As such policies grew more common, the need for regulation of vaccines became apparent. Early vaccines were not governed by the kinds of safeguards—such as clinical trials and oversight of manufacturing practices—that we take for granted. As a result, contamination of vaccines was common, leading to tragic incidents that gave credibility to opposition figures such as Lora C. Little, who became an anti-vaccine crusader when she mistakenly attributed her son’s death to his smallpox vaccination.

The U.S. government addressed this situation in the 20th century with a series of laws setting standards and creating regulatory bodies to ensure vaccine safety and efficacy, including the following:

  • The Biologics Control Act of 1902, which provided for facilities inspection, product licensure, scientist supervision of production, and labeling.
  • The Food, Drug and Cosmetic Act of 1938, which mandated pre-market approval of drugs and tightened prohibitions against false therapeutic claims.
  • The Public Health Service Act of 1944, which created bodies to regulate vaccines and oversee vaccination policy, and set rules for vaccine research and production.
  • The Childhood Vaccine Injury Act of 1986, which requires risk/benefit disclosure to vaccine recipients and reporting of adverse reactions.
  • The Food and Drug Administration Amendments Act of 2007, which enhances FDA’s ability to track adverse reactions and requires pediatric assessment for all new drugs, including vaccines.

New vaccines, old misconceptions

The combination of scientific advances and careful regulation has made vaccination a resounding success, turning diseases that once killed thousands of children each year into historical footnotes. Yet misinformation about vaccine science persists, fueled by celebrity "anti-vaxxers" such as TV personality Jenny McCarthy. As a result, an increasing number of parents are withholding vaccination from their children.

The latest example of this trend involves the vaccine for human papillomavirus (HPV). HPV is a common sexually transmitted infection that most adults contract and fight off without ever knowing it. But a few strains of it have been associated with increased risk of some cancers, particularly cervical cancer.

Vaccination against HPV is now available, and clinical trials and ongoing monitoring have shown it to be highly safe and nearly 100 percent effective.

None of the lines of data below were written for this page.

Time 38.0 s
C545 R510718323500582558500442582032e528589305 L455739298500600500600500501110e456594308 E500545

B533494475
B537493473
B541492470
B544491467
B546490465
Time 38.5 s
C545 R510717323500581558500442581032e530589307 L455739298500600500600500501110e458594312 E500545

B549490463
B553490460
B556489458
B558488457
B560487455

Sadly, HPV vaccination rates in the United States have so far been very low: in 2013, only 37 percent of girls and 14 percent of boys aged 13-17 had received the full set of doses required to prevent infection. For every year vaccination rates remain this low, another 4,400 women will develop cervical cancer at some point in their lives.

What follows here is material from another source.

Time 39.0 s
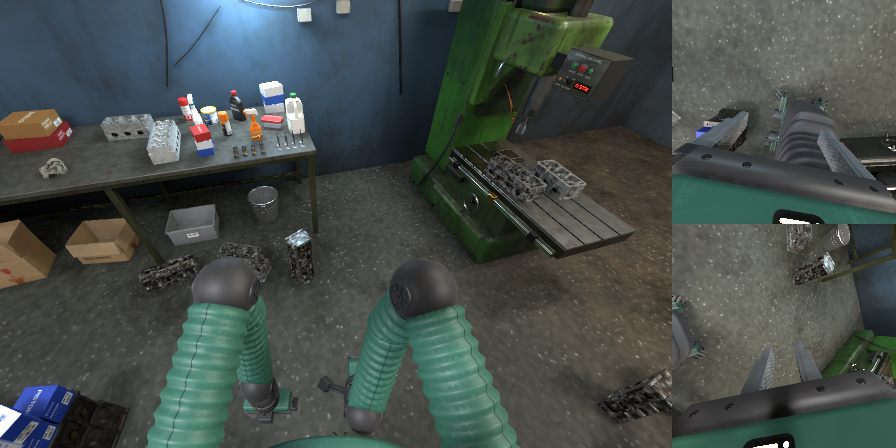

These tragedies are preventable, and a growing movement of engaged citizens is working to prevent them. For example, a Pittsburgh, PA group associated with the international activist movement Grandmother Power recently began organizing a grassroots campaign to increase HPV vaccination rates. The grandmothers are combining scientific knowledge with their own life experience and community stature to mediate between vaccine-hesitant parents and health care providers.

Efforts like Grandmother Power's can reduce the "information contamination" that is undermining our fight against infectious disease—much as contamination of vaccines once did—and help ensure that commonsense vaccination policies protect today's young people as well as those in generations to come.